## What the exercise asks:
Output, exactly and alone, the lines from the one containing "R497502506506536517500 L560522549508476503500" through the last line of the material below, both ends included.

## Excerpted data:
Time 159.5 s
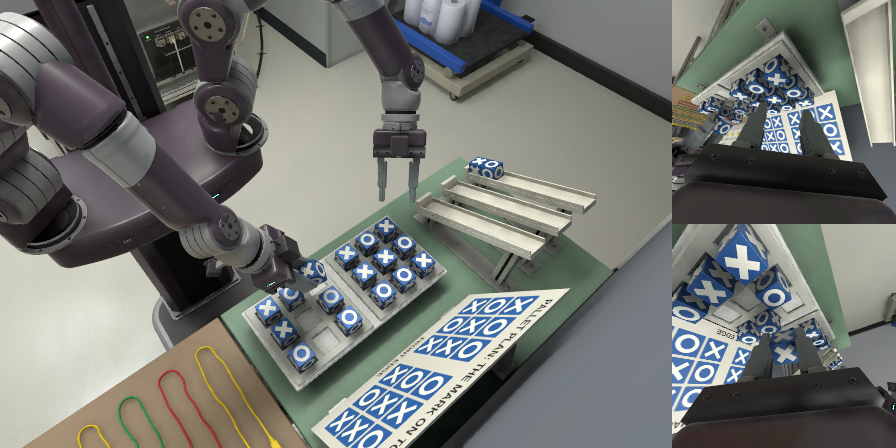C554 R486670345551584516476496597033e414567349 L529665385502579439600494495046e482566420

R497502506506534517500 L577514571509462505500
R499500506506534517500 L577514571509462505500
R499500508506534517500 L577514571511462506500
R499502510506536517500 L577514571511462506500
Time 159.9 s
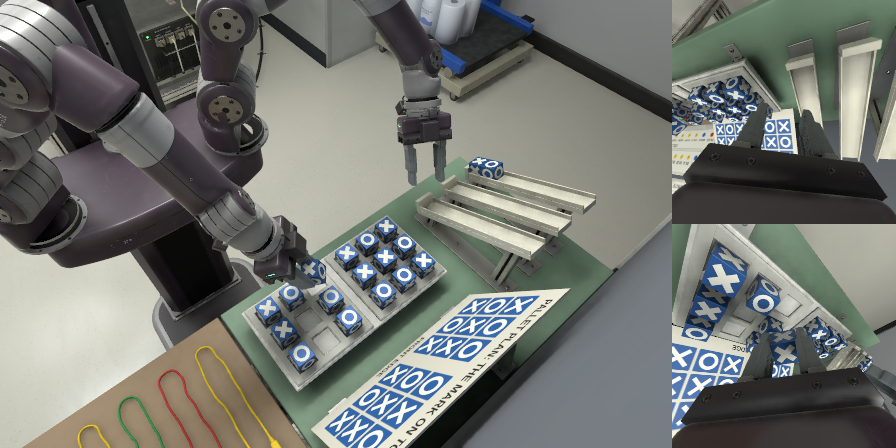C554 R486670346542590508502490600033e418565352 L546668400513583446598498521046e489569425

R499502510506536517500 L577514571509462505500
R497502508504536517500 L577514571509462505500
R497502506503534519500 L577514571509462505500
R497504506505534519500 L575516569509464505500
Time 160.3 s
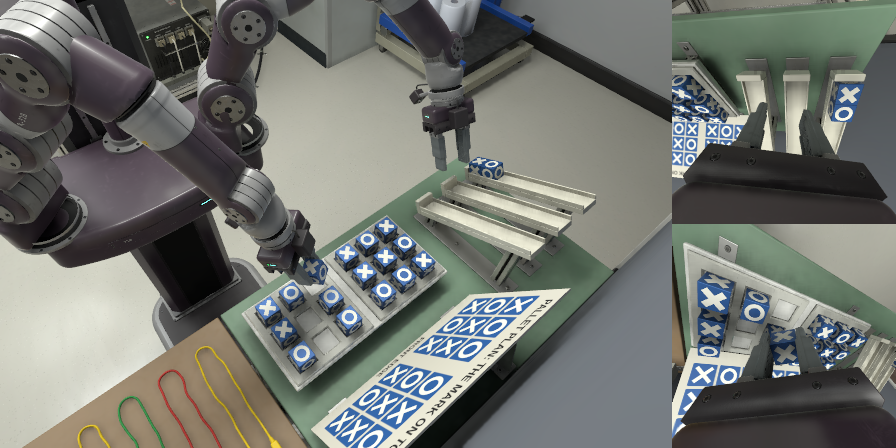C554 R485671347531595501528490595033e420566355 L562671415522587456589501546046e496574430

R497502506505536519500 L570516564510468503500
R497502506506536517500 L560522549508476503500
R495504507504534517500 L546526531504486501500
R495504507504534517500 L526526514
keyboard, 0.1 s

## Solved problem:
R497502506506536517500 L560522549508476503500
R495504507504534517500 L546526531504486501500
R495504507504534517500 L526526514
keyboard, 0.1 s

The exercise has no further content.